In many countries such as the United Kingdom and Ireland, supermarket shoppers will soon be able to check the environmental impact of food before putting it in their trolleys, thanks to new research. Today, food markets only have to list their main ingredients – by percentage, not quantity.
Scientists at the University of Oxford have assessed the environmental impact of 57,000 food items — a first step towards introducing eco-labels on food. They have used public databases to estimate the composition of thousands of food products and their impact.
According to the results published in the Proceedings of the National Academy of Sciences, the team developed an algorithm to calculate an eco-score for the environmental impact of individual food and drink products.
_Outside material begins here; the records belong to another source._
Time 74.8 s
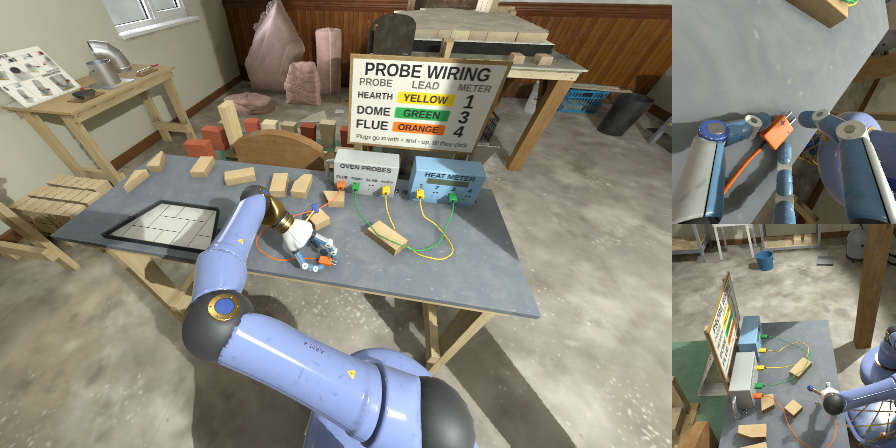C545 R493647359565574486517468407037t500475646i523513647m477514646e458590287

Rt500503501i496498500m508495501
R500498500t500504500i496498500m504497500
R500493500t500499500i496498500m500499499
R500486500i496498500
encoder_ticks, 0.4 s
Pairing it with a measure of nutrition shows a tendency for more nutritious foods to be more environmentally sustainable, and that like-for-like substitutes can have highly variable environmental and nutritional impacts.
“By estimating the environmental impact of food and drink products in a standardized way we have taken a significant first step towards providing information that could enable informed decision-making.”, Dr Michael Clark, who led the research, said.
The authors also say that the most effective way to communicate a food product’s environmental impacts still needs to be determined, including what portion size to use for different products, which environmental indicators to use, and how uncertainties in a product’s environmental impacts may be communicated, and whether multiple environmental indicators should be aggregated into a single composite environmental impact score.